Le lieutenant Alexander Fadin avait déjà vu des chars à tourelles rondes, comme le fameux Type Rokossovsky, mais sa tourelle ressemblait davantage à une carapace de tortue que celle qui se tenait devant lui, encore plus arrondie.
Le char s'arrêta devant le lieutenant Fadin, et d'après le bruit du système de freinage, il ne semblait pas aussi lourd que le Type Rokossovsky, probablement un char moyen.
La trappe arrondie de la tourelle s'ouvrit et un Tankiste en sortit : « Lieutenant Davarish, avez-vous besoin d'aide ? Le véhicule médical de notre bataillon est juste derrière, une courte marche et vous le verrez. »

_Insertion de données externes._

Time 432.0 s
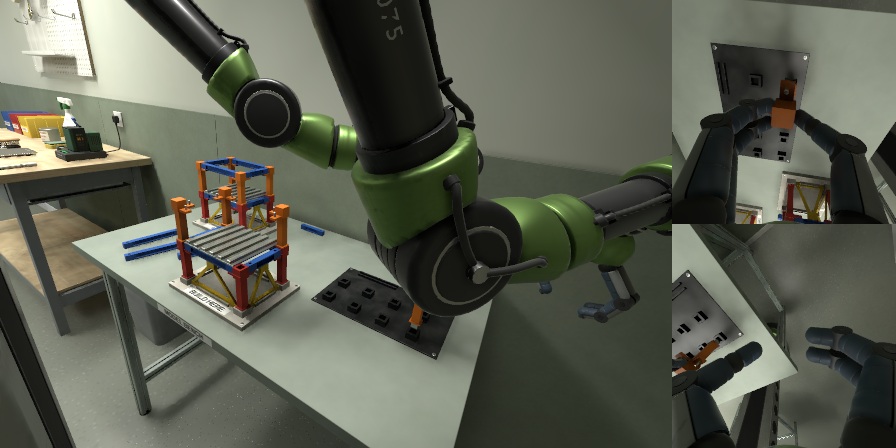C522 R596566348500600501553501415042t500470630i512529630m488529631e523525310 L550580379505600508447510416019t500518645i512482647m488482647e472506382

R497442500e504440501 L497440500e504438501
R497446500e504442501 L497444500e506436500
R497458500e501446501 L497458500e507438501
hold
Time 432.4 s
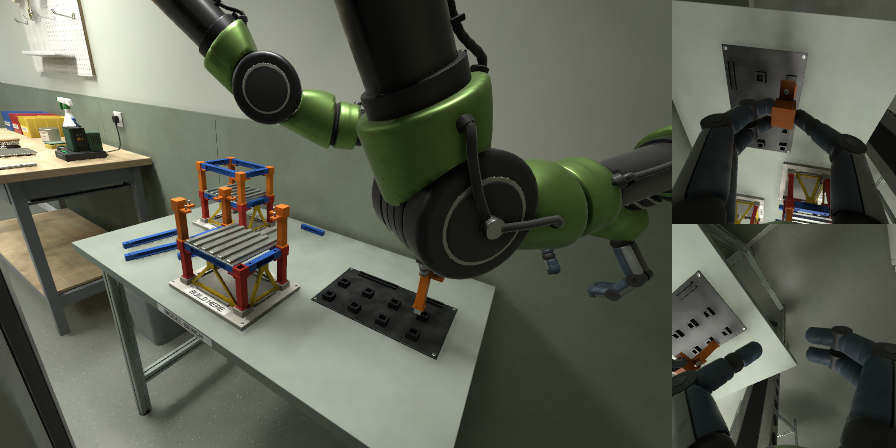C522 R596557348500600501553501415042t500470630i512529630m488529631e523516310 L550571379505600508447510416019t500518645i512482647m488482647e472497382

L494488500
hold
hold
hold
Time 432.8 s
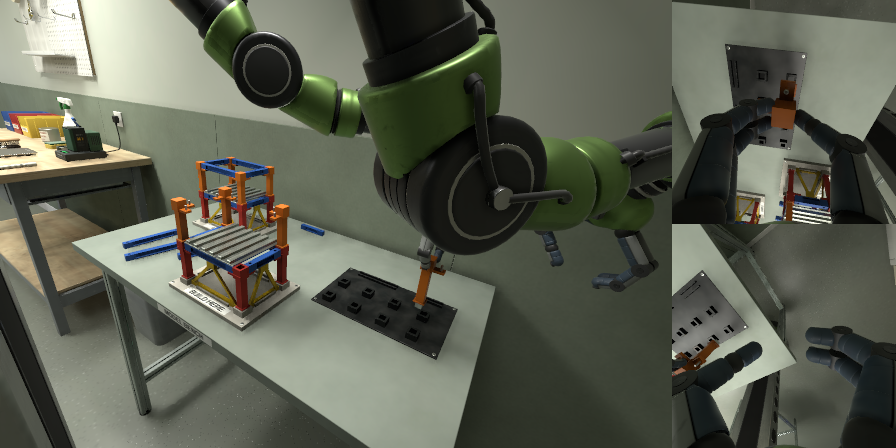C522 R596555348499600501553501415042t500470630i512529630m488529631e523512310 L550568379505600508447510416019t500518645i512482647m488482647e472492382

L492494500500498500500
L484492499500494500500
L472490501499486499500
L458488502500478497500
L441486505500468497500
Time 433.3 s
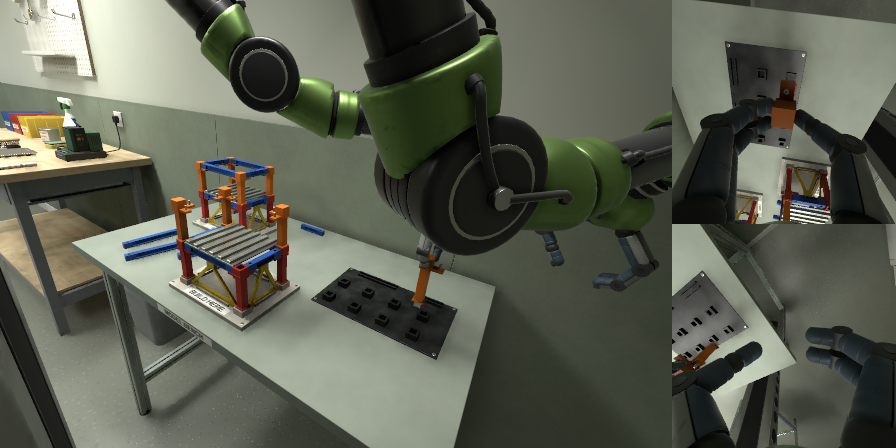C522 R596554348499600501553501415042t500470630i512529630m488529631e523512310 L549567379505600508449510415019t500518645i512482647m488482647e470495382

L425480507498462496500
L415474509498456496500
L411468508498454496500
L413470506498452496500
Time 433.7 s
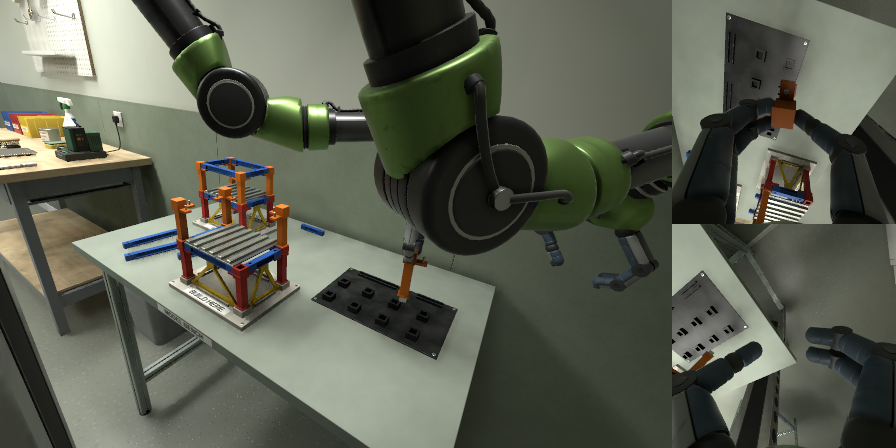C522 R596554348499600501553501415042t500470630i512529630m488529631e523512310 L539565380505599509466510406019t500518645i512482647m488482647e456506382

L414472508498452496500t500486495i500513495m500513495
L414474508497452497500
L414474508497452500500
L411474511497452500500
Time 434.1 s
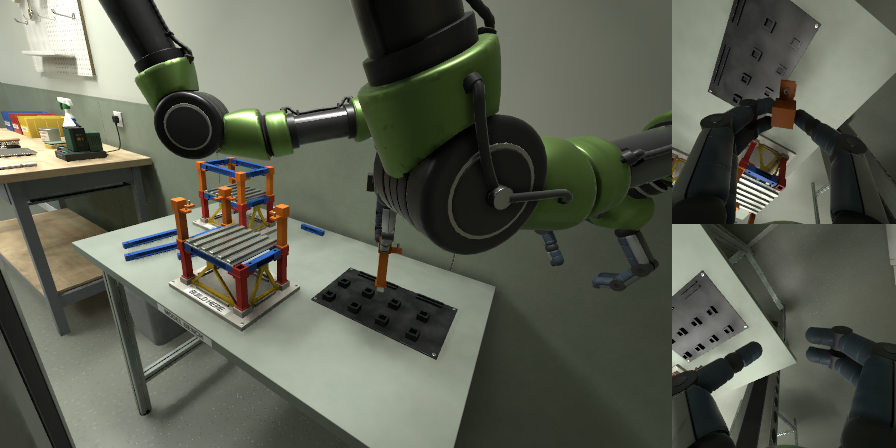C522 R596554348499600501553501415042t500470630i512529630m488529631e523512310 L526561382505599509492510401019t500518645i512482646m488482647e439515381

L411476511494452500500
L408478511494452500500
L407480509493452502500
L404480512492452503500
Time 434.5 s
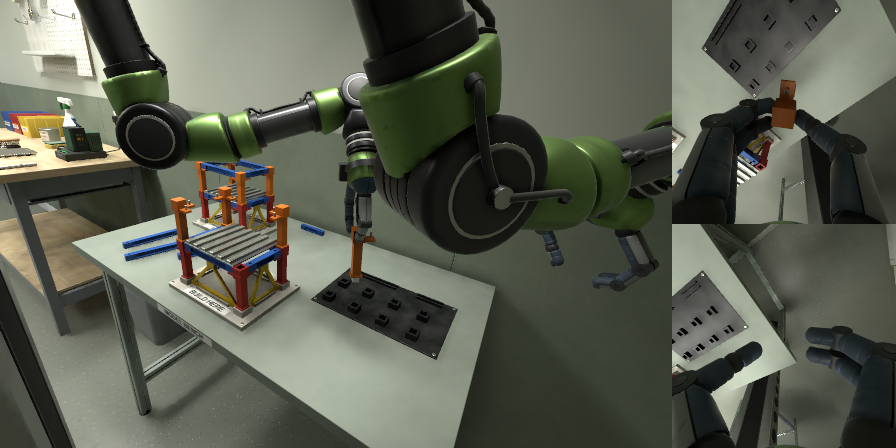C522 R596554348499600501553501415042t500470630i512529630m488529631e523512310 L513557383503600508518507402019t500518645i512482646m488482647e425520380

Le lieutenant Fadin répondit : « Il y a une position d'embuscade ennemie plus loin, à la cote 202,1 ! Les chars ennemis utilisent le terrain pour ne laisser dépasser que leurs tourelles, ce qui est très difficile à traiter ! »
Le tankiste au casque couvercle de marmite sourit : « Voyez ce canon de 100 mm ? C'est le même modèle que sur le Tourbillon, et actuellement, aucun char prosien ne peut encaisser un tir direct à l'avant de sa tourelle avec cette chose ! »
Le lieutenant Fadin dit : « L'ennemi a un grand nombre de Long-Canon-Quatre, j'en ai vu au moins vingt ! »
« Ne vous inquiétez pas, Davarish, nous en avons trente-et-un ! Plus dix autres sont hors service mais nous rejoindront bientôt. Merci pour le renseignement, lieutenant. Votre mission est terminée, laissez-nous faire le reste ! »
Après avoir dit cela, le tankiste sur la tourelle salua, puis tapa sur le toit de la tourelle : « En avant ! »
Fadin s'écarta vivement. Au rugissement du moteur du nouveau char, tout le véhicule bondit en avant avec agressivité avant de se stabiliser à une allure de croisière normale.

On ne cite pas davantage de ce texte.